鷹1月号がきた。
主宰特選の欄、「推薦30句」にこの句があってほーっと幸福感に浸った。
草の実や裸眼に足りてこの三日 桐野江よし子
この句はぼくが指導する蘖句会に出された。
見た瞬間はっとしていただいたが採ったのはぼく一人であったか。「裸眼に足りてこの三日」はなかなか言えない表現であり、ラガンという音感と漢字がもたらす質感になまみの眼球を感じた。
「季語が水澄む、秋晴などであったらありきたりでそう興奮しないが草の実がじつにいい」と講評したように思う。
ぼくは秋の野原に出て視力がいくぶん回復したのかと読んだ。
よし子さんはこの句を中央例会へ出した。
ここで主宰も採り、目を使う仕事をしなくていい三日というふうな読みをした。
主宰は奨励賞を語るほどは興奮した風情は見なかったのでかくも出世する句とは思わなかった。
主宰もこの句の表現の妙にほれ込んだのだろう。
主宰選に入る句を逃さないというのは小句会を経営する者が肝に銘じていることである。
しかしこれはむつかしい。
小句会でぼくが嫌った句が主宰特選に入ったケースが過去何度かある。
そのときは岩石落としを喰らって脳天から暗闇に落ちるような絶望的な気持ちになる。
その衝撃から立ち直るのに1年はかかりさらに後遺症を引きずる。
主宰と自分は別の人間だから選が違ってもしかたないのだが鷹にいるというのはこういう感情なのだ。

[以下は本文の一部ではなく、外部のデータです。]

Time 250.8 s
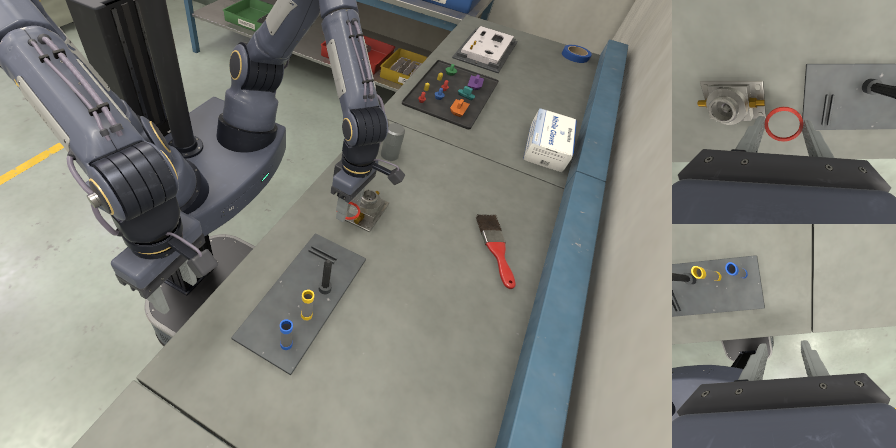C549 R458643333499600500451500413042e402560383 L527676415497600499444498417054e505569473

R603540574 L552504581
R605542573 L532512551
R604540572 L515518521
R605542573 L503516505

「わたるさんが採らなかった句を出したら主宰採ってくれたわよ」などと言う人がいるが、それはあさはか。
そういうときのその人の句は鷹で2句のことが多い。
主宰は2句採るときそう考えないのではないか。
だいたい句の体裁になっていれば2句は採る。
そのときの句までぼくは責任を持てない。
「珠をひろう」は先師・藤田湘子が寄贈された句集のなかで秀句を取り上げた欄の呼び名であった。
先生にならっていい句を逃さないこと。
自分の句が「推薦30句」に入るのはむろんうれしいがぼくの採った人の句が出世するのを見るのはまた格別。
サッカーでいうと「アシスト」、とにかくいい句は逃さずゴールへ持って行きたいとせつに思うこのごろである。